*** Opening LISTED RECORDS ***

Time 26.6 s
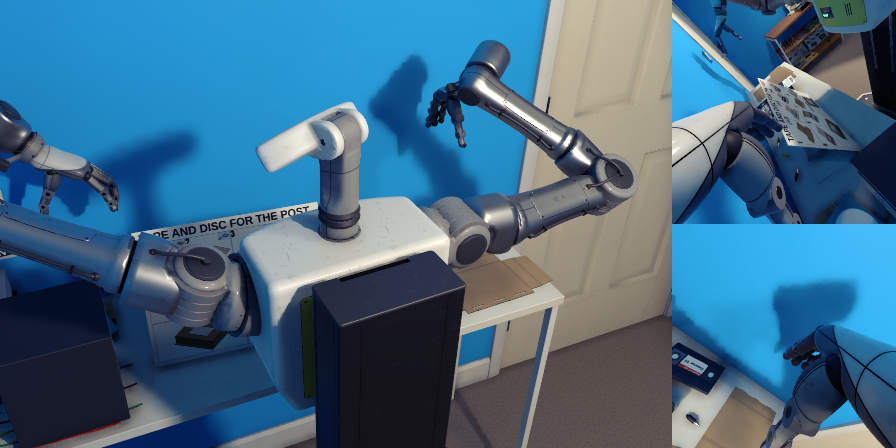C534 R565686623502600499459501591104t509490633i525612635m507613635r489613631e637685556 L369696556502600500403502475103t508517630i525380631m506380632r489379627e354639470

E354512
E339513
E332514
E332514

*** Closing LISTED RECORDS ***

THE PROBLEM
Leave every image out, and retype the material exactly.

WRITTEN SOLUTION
Time 26.6 s
C534 R565686623502600499459501591104t509490633i525612635m507613635r489613631e637685556 L369696556502600500403502475103t508517630i525380631m506380632r489379627e354639470

E354512
E339513
E332514
E332514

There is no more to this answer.